If a creditor repossessed a consumer’s vehicle, there are still a number of rules they must abide by for the rest of the process.

If the consumer left personal items in the vehicle, the creditor should make arrangements for them to receive these items back. The creditor does not have the right to keep or sell the consumer’s personal goods, though they may be able to keep any enhancements that were added to the vehicle, such as roof racks or stereos.

After the repossession, the creditor has to send the consumer a “Notice of Our Plan to Sell Property,” or a pre-sale notice. This notice states the creditor’s intention to file for a repossessed title and provides information on the location and date of the proposed public auction or private sale. The notice should also provide the consumer with at least 10 days to redeem the vehicle. In order to do so, they must pay off the total amount that remains on the loan, as well as late fees and possible costs accrued by their creditor. If the consumer is able to provide the full payment, they will be able to receive their vehicle back and return to their pre-default rights.

The sale of the consumer’s vehicle must be commercially reasonable. The creditor has to provide ample advertisement for the sale and they must sell it for a price that is not significantly lower than its average market value. If the vehicle sold at an unfair price, the creditor’s actions may be considered unlawful. After the sale is over, the creditor has to send the consumer a “Notice of Sale of Collateral and Possible Deficiency.” This notice should include the price that was received for the vehicle, how the funds were applied, and the amount of any debt that remains. The creditor’s expenses associated with the repossession or sale should be paid for first before the money is used towards the consumer’s debt. If the proceeds from the sale are greater than the outstanding balance, the creditor should return the surplus to the consumer. However, if the money obtained cannot fully cover the debt, the consumer may be responsible for owing the deficiency balance, which is the remainder of their debt.

What happens if a consumer’s vehicle was wrongly repossessed?

A vehicle’s repossession may have been unlawful if the creditor did not send the consumer a “Notice of Default and Right to Cure”; a “Notice of Our Plan to Sell Property”; or a “Notice of Sale of Collateral and Possible Deficiency.” If any or all of those situations occurred, the consumer would not be responsible for owing the deficiency balance.
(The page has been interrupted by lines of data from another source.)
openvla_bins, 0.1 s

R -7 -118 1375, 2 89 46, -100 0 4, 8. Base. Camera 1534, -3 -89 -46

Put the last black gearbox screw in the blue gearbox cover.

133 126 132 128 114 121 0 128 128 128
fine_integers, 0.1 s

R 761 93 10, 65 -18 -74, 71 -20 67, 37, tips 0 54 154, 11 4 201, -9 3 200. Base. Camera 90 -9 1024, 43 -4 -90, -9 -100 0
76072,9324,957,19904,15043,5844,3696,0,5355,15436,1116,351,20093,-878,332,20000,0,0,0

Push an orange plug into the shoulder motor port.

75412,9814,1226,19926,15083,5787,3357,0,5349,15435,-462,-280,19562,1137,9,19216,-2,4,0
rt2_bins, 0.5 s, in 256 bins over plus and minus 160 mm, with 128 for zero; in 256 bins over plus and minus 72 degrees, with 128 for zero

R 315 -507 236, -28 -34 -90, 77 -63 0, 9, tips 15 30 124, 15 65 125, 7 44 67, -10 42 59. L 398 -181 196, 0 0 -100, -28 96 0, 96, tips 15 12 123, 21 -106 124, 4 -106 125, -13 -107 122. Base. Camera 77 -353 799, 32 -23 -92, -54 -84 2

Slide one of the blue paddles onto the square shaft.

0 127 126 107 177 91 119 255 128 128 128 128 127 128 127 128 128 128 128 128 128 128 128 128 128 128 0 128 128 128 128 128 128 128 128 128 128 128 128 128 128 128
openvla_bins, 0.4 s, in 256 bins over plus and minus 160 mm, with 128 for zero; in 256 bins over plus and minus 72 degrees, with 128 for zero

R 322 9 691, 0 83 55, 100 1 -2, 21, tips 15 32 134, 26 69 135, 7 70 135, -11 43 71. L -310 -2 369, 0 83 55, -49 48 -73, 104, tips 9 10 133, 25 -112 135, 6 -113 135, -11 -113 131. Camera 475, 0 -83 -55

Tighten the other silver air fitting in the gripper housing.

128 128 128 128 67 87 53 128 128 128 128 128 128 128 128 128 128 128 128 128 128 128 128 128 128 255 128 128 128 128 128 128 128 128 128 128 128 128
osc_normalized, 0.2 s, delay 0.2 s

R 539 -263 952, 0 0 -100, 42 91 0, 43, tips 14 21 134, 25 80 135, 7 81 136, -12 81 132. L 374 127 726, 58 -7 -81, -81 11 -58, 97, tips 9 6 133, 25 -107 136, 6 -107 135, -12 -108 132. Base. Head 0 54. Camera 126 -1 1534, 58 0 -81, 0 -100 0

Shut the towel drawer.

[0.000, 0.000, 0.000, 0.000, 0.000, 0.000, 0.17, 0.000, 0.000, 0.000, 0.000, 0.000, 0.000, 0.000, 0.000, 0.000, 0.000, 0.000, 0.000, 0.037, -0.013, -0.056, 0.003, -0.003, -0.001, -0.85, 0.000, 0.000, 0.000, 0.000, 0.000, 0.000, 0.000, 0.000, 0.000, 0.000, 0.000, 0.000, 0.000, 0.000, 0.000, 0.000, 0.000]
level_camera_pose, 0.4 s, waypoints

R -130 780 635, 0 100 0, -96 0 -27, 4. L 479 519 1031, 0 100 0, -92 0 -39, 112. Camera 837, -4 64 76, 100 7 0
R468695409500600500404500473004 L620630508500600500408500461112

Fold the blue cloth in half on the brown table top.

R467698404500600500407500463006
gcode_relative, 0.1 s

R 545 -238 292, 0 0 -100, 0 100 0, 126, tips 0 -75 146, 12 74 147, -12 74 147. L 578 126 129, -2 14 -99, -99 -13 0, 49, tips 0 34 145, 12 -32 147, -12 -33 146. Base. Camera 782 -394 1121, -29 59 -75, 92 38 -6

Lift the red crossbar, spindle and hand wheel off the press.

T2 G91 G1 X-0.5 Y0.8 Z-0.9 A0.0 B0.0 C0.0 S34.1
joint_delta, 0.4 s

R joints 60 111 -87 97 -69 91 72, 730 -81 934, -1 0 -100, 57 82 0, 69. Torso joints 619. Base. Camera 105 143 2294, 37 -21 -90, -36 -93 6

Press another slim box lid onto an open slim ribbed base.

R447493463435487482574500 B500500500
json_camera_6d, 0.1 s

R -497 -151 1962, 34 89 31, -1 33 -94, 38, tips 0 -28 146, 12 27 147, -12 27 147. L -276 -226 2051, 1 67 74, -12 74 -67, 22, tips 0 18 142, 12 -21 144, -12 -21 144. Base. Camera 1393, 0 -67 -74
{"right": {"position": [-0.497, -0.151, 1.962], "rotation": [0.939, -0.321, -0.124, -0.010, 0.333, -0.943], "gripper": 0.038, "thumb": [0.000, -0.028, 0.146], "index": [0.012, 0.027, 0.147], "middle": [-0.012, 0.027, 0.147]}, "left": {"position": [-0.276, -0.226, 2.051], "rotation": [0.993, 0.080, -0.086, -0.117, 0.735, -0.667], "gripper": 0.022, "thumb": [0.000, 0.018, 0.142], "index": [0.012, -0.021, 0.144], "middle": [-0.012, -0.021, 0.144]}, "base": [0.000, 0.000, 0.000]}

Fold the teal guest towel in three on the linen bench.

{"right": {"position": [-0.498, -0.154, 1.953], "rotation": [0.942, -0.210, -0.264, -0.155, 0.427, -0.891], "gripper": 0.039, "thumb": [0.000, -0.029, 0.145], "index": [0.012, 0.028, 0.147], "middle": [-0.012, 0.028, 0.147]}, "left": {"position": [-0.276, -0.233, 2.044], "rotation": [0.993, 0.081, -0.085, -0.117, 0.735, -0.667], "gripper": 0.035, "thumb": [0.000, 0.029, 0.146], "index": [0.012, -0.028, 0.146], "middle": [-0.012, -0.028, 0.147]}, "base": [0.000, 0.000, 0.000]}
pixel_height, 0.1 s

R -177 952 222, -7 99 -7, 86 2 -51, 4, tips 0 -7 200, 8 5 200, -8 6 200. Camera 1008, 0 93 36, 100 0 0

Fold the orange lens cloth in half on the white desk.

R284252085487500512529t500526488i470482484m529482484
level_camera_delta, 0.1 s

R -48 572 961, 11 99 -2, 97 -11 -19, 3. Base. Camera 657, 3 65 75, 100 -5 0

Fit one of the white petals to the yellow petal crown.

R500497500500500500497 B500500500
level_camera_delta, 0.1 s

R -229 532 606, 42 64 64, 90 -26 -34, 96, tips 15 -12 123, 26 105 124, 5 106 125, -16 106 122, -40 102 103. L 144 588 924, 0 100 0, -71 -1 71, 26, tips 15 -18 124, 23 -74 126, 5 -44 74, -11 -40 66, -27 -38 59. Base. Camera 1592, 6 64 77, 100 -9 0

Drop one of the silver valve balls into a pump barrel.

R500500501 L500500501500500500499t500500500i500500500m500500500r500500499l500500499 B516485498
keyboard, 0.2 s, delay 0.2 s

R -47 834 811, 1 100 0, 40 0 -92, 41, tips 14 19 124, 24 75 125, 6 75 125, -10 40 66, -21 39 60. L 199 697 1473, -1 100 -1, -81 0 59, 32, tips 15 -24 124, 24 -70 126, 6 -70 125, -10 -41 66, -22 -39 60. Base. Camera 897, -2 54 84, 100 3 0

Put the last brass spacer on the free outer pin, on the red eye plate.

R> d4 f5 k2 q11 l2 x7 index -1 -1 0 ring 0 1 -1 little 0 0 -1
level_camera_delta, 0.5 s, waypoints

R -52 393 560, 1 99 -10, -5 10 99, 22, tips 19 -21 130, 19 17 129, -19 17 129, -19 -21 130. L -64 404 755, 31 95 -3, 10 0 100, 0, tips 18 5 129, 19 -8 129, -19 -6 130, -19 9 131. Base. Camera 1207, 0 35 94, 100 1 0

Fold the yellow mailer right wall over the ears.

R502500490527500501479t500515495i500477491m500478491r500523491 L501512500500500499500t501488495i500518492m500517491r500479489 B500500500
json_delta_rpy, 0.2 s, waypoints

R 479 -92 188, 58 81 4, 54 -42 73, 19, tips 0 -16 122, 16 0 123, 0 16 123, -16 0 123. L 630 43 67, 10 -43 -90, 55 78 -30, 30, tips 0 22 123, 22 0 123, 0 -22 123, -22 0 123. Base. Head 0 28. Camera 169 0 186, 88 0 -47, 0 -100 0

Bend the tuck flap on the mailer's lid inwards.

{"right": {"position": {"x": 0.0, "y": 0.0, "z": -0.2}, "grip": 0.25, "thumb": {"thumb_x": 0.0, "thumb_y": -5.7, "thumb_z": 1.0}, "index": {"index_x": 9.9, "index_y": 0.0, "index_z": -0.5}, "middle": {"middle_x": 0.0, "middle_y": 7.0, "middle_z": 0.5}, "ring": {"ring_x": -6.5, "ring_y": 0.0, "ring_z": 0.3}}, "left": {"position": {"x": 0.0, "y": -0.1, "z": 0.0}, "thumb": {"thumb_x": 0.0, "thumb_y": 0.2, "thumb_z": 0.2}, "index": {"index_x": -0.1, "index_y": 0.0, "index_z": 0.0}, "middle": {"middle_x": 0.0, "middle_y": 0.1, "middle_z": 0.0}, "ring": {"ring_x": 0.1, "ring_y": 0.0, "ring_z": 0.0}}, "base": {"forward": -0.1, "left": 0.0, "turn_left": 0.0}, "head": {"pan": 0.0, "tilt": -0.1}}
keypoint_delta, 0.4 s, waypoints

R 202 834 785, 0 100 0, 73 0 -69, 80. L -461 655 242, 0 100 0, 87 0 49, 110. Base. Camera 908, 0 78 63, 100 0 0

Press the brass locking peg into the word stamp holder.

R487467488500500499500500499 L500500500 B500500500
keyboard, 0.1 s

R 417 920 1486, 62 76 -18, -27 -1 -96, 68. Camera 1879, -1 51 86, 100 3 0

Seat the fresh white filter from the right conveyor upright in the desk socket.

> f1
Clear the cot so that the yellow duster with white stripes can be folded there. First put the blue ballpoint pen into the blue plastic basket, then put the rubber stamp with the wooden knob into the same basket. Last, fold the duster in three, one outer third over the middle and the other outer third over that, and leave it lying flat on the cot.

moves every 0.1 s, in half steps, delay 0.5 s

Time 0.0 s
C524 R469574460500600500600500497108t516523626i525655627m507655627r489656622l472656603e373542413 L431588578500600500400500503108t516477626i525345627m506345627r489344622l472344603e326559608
Additionally, the actions of the repossession company may have caused the repossession to be unlawful. If the company breached the peace or repossessed the incorrect vehicle during the repossession, they may have violated the Fair Debt Collection Practices Act (“FDCPA”). The FDCPA is a federal law that places restrictions on the actions of debt collectors to help protect consumers. Pursuant to this statute, the repossession company would have to provide the consumer compensation of up to $1,000 in statutory damages. They may have to pay for their legal fees and any costs as well.

Where can a consumer look for help or for answers to their questions?

In the state that a consumer resides in, a consumer protection agency, the Office of the Attorney General, and/or a consumer protection attorney who is licensed in a consumer’s respective state can help a consumer with receiving aid and/or determining the answers to their questions in regard to the aforementioned laws. The Consumer Financial Protection Bureau can also help consumers.